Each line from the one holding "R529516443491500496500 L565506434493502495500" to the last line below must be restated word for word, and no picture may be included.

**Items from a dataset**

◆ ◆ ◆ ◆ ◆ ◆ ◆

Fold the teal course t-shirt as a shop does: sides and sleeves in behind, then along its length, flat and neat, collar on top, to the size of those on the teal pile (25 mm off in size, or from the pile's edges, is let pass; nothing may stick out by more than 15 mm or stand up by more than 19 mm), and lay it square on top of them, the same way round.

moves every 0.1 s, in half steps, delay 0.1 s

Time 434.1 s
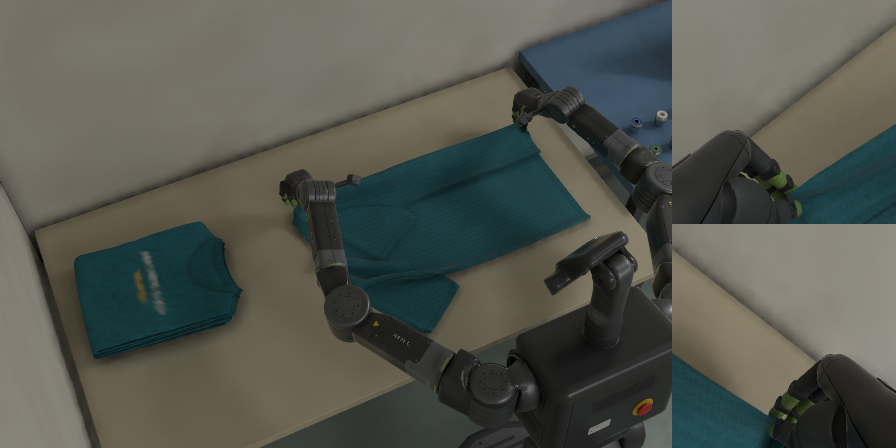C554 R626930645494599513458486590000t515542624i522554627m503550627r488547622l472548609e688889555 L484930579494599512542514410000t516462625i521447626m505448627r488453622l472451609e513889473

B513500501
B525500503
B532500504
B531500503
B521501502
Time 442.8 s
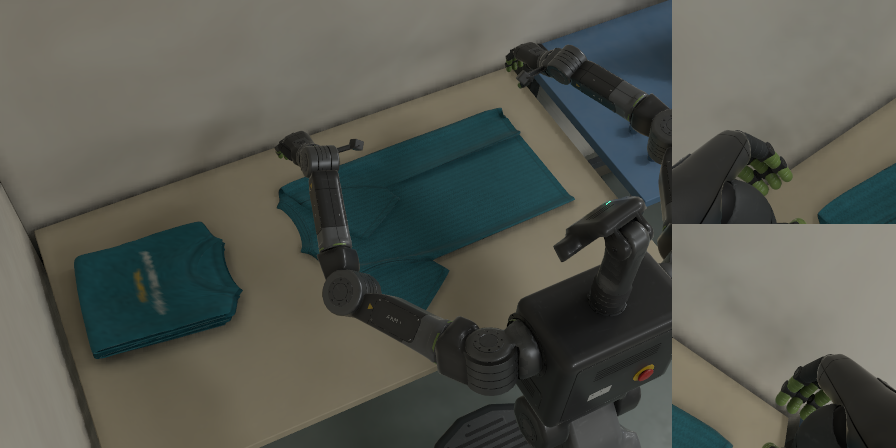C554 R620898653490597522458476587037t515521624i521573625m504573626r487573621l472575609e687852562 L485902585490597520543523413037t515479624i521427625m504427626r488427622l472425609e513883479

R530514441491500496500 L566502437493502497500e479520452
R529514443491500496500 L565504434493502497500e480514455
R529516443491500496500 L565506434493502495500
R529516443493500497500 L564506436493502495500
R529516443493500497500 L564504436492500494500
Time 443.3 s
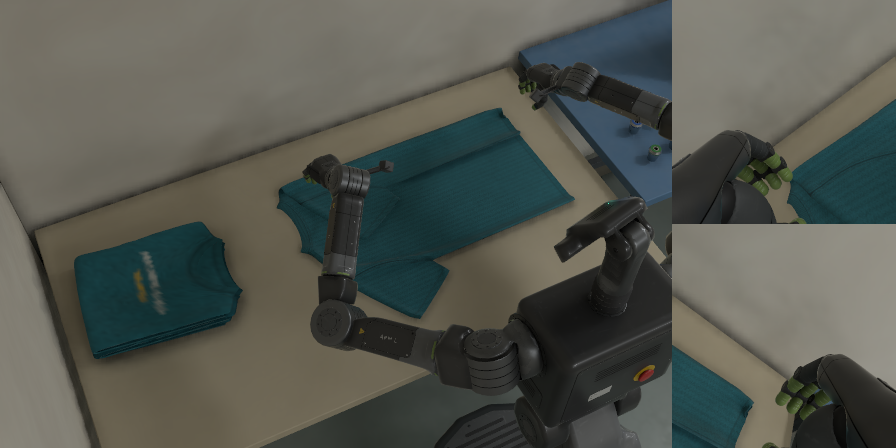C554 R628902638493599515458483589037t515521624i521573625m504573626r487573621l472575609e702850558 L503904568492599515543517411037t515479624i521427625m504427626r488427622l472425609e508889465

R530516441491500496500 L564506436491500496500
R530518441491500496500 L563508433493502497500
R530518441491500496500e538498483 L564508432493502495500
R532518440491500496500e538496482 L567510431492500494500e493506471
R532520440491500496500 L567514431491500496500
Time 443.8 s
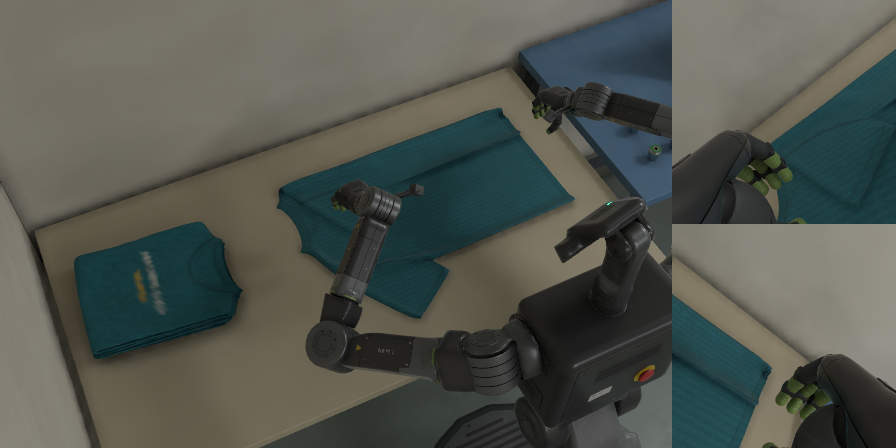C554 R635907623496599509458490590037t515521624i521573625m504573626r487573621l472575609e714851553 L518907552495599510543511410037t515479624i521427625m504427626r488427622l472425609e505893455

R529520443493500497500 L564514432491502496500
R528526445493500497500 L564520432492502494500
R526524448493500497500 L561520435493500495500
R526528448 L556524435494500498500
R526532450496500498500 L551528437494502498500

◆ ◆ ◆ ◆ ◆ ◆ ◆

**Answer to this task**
R529516443491500496500 L565506434493502495500
R529516443493500497500 L564506436493502495500
R529516443493500497500 L564504436492500494500
Time 443.3 s
C554 R628902638493599515458483589037t515521624i521573625m504573626r487573621l472575609e702850558 L503904568492599515543517411037t515479624i521427625m504427626r488427622l472425609e508889465

R530516441491500496500 L564506436491500496500
R530518441491500496500 L563508433493502497500
R530518441491500496500e538498483 L564508432493502495500
R532518440491500496500e538496482 L567510431492500494500e493506471
R532520440491500496500 L567514431491500496500
Time 443.8 s
C554 R635907623496599509458490590037t515521624i521573625m504573626r487573621l472575609e714851553 L518907552495599510543511410037t515479624i521427625m504427626r488427622l472425609e505893455

R529520443493500497500 L564514432491502496500
R528526445493500497500 L564520432492502494500
R526524448493500497500 L561520435493500495500
R526528448 L556524435494500498500
R526532450496500498500 L551528437494502498500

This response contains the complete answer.